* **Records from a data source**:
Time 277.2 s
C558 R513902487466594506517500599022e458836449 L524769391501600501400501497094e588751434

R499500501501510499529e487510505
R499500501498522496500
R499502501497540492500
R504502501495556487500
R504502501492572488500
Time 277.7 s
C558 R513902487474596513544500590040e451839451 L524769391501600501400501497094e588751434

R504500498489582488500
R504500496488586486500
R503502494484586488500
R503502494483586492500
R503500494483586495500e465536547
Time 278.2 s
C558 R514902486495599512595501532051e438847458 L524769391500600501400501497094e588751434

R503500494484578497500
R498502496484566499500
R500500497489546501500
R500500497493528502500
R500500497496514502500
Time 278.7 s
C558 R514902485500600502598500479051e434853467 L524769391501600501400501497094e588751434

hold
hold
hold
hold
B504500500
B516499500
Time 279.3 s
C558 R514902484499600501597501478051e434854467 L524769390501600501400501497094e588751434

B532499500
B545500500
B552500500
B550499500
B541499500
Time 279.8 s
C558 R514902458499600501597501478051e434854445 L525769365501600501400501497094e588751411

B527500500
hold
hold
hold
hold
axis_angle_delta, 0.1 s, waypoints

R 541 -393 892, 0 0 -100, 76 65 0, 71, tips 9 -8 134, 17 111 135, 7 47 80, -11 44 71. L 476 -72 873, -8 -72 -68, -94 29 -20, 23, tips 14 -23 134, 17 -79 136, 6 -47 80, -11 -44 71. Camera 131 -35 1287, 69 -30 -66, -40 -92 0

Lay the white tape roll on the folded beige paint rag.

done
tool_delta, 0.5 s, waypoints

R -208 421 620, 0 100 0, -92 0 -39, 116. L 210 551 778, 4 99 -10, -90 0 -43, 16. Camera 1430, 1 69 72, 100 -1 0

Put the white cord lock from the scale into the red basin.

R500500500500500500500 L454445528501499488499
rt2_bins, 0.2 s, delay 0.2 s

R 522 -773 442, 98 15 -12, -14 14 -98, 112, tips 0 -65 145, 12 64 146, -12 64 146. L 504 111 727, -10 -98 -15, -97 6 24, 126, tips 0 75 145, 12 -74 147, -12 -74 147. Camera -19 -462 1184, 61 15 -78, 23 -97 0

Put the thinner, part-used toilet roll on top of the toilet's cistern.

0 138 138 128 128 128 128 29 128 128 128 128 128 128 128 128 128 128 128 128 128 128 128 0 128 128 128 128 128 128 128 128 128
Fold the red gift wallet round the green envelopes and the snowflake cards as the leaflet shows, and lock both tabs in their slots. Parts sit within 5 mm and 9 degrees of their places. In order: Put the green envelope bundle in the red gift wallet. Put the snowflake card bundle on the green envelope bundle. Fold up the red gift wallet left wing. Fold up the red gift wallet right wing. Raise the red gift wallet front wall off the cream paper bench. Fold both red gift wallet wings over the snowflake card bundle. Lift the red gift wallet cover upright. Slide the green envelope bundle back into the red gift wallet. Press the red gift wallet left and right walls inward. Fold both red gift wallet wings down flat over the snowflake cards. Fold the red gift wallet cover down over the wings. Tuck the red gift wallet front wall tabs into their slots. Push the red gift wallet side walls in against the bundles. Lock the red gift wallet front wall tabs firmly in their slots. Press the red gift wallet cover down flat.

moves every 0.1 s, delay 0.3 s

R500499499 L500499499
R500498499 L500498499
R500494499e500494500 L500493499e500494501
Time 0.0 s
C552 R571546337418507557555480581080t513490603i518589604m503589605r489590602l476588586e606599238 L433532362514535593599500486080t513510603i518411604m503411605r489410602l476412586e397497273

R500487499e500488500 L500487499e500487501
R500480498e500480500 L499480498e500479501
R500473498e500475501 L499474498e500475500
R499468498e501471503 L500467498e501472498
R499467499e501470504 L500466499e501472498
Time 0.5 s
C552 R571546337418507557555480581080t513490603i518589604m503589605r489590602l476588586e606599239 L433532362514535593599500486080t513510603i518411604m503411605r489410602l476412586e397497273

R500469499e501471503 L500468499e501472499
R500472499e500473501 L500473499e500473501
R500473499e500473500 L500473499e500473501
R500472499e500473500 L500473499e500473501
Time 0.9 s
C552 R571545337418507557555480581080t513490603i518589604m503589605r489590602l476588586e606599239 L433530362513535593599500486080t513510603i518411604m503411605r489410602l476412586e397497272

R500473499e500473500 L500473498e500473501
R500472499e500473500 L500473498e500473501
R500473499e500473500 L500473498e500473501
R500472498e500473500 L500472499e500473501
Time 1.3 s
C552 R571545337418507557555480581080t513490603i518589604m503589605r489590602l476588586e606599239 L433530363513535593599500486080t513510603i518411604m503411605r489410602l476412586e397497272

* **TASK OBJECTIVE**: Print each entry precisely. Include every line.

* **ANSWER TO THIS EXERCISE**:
Time 277.2 s
C558 R513902487466594506517500599022e458836449 L524769391501600501400501497094e588751434

R499500501501510499529e487510505
R499500501498522496500
R499502501497540492500
R504502501495556487500
R504502501492572488500
Time 277.7 s
C558 R513902487474596513544500590040e451839451 L524769391501600501400501497094e588751434

R504500498489582488500
R504500496488586486500
R503502494484586488500
R503502494483586492500
R503500494483586495500e465536547
Time 278.2 s
C558 R514902486495599512595501532051e438847458 L524769391500600501400501497094e588751434

R503500494484578497500
R498502496484566499500
R500500497489546501500
R500500497493528502500
R500500497496514502500
Time 278.7 s
C558 R514902485500600502598500479051e434853467 L524769391501600501400501497094e588751434

hold
hold
hold
hold
B504500500
B516499500
Time 279.3 s
C558 R514902484499600501597501478051e434854467 L524769390501600501400501497094e588751434

B532499500
B545500500
B552500500
B550499500
B541499500
Time 279.8 s
C558 R514902458499600501597501478051e434854445 L525769365501600501400501497094e588751411

B527500500
hold
hold
hold
hold
axis_angle_delta, 0.1 s, waypoints

R 541 -393 892, 0 0 -100, 76 65 0, 71, tips 9 -8 134, 17 111 135, 7 47 80, -11 44 71. L 476 -72 873, -8 -72 -68, -94 29 -20, 23, tips 14 -23 134, 17 -79 136, 6 -47 80, -11 -44 71. Camera 131 -35 1287, 69 -30 -66, -40 -92 0

Lay the white tape roll on the folded beige paint rag.

done
tool_delta, 0.5 s, waypoints

R -208 421 620, 0 100 0, -92 0 -39, 116. L 210 551 778, 4 99 -10, -90 0 -43, 16. Camera 1430, 1 69 72, 100 -1 0

Put the white cord lock from the scale into the red basin.

R500500500500500500500 L454445528501499488499
rt2_bins, 0.2 s, delay 0.2 s

R 522 -773 442, 98 15 -12, -14 14 -98, 112, tips 0 -65 145, 12 64 146, -12 64 146. L 504 111 727, -10 -98 -15, -97 6 24, 126, tips 0 75 145, 12 -74 147, -12 -74 147. Camera -19 -462 1184, 61 15 -78, 23 -97 0

Put the thinner, part-used toilet roll on top of the toilet's cistern.

0 138 138 128 128 128 128 29 128 128 128 128 128 128 128 128 128 128 128 128 128 128 128 0 128 128 128 128 128 128 128 128 128
Fold the red gift wallet round the green envelopes and the snowflake cards as the leaflet shows, and lock both tabs in their slots. Parts sit within 5 mm and 9 degrees of their places. In order: Put the green envelope bundle in the red gift wallet. Put the snowflake card bundle on the green envelope bundle. Fold up the red gift wallet left wing. Fold up the red gift wallet right wing. Raise the red gift wallet front wall off the cream paper bench. Fold both red gift wallet wings over the snowflake card bundle. Lift the red gift wallet cover upright. Slide the green envelope bundle back into the red gift wallet. Press the red gift wallet left and right walls inward. Fold both red gift wallet wings down flat over the snowflake cards. Fold the red gift wallet cover down over the wings. Tuck the red gift wallet front wall tabs into their slots. Push the red gift wallet side walls in against the bundles. Lock the red gift wallet front wall tabs firmly in their slots. Press the red gift wallet cover down flat.

moves every 0.1 s, delay 0.3 s

R500499499 L500499499
R500498499 L500498499
R500494499e500494500 L500493499e500494501
Time 0.0 s
C552 R571546337418507557555480581080t513490603i518589604m503589605r489590602l476588586e606599238 L433532362514535593599500486080t513510603i518411604m503411605r489410602l476412586e397497273

R500487499e500488500 L500487499e500487501
R500480498e500480500 L499480498e500479501
R500473498e500475501 L499474498e500475500
R499468498e501471503 L500467498e501472498
R499467499e501470504 L500466499e501472498
Time 0.5 s
C552 R571546337418507557555480581080t513490603i518589604m503589605r489590602l476588586e606599239 L433532362514535593599500486080t513510603i518411604m503411605r489410602l476412586e397497273

R500469499e501471503 L500468499e501472499
R500472499e500473501 L500473499e500473501
R500473499e500473500 L500473499e500473501
R500472499e500473500 L500473499e500473501
Time 0.9 s
C552 R571545337418507557555480581080t513490603i518589604m503589605r489590602l476588586e606599239 L433530362513535593599500486080t513510603i518411604m503411605r489410602l476412586e397497272

R500473499e500473500 L500473498e500473501
R500472499e500473500 L500473498e500473501
R500473499e500473500 L500473498e500473501
R500472498e500473500 L500472499e500473501
Time 1.3 s
C552 R571545337418507557555480581080t513490603i518589604m503589605r489590602l476588586e606599239 L433530363513535593599500486080t513510603i518411604m503411605r489410602l476412586e397497272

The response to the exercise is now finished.